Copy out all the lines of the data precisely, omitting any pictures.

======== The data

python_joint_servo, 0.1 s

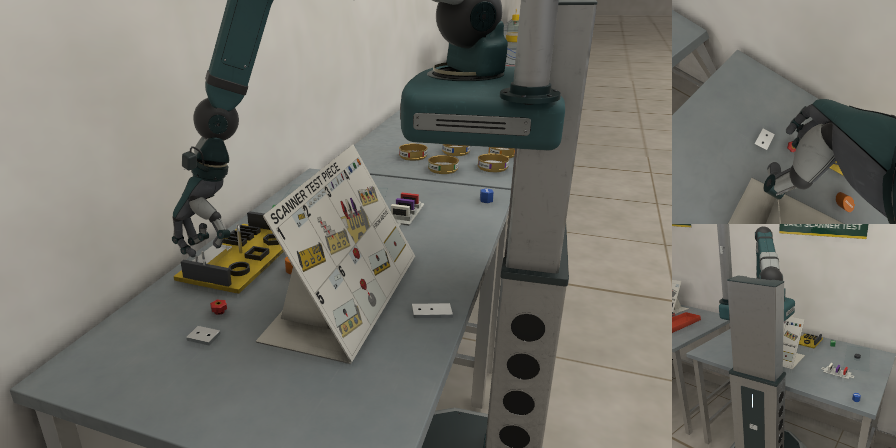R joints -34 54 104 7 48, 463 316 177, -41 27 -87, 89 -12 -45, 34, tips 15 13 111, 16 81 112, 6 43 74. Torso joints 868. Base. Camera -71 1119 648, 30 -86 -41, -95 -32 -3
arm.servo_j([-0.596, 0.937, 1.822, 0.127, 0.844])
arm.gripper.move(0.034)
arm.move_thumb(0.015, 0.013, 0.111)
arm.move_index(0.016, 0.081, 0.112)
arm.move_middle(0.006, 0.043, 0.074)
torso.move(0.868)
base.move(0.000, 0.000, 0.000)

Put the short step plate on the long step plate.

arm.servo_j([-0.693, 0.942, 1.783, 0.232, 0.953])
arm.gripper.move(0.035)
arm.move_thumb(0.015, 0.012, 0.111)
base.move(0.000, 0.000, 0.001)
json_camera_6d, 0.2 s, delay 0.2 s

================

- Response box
python_joint_servo, 0.1 s

R joints -34 54 104 7 48, 463 316 177, -41 27 -87, 89 -12 -45, 34, tips 15 13 111, 16 81 112, 6 43 74. Torso joints 868. Base. Camera -71 1119 648, 30 -86 -41, -95 -32 -3
arm.servo_j([-0.596, 0.937, 1.822, 0.127, 0.844])
arm.gripper.move(0.034)
arm.move_thumb(0.015, 0.013, 0.111)
arm.move_index(0.016, 0.081, 0.112)
arm.move_middle(0.006, 0.043, 0.074)
torso.move(0.868)
base.move(0.000, 0.000, 0.000)

Put the short step plate on the long step plate.

arm.servo_j([-0.693, 0.942, 1.783, 0.232, 0.953])
arm.gripper.move(0.035)
arm.move_thumb(0.015, 0.012, 0.111)
base.move(0.000, 0.000, 0.001)
json_camera_6d, 0.2 s, delay 0.2 s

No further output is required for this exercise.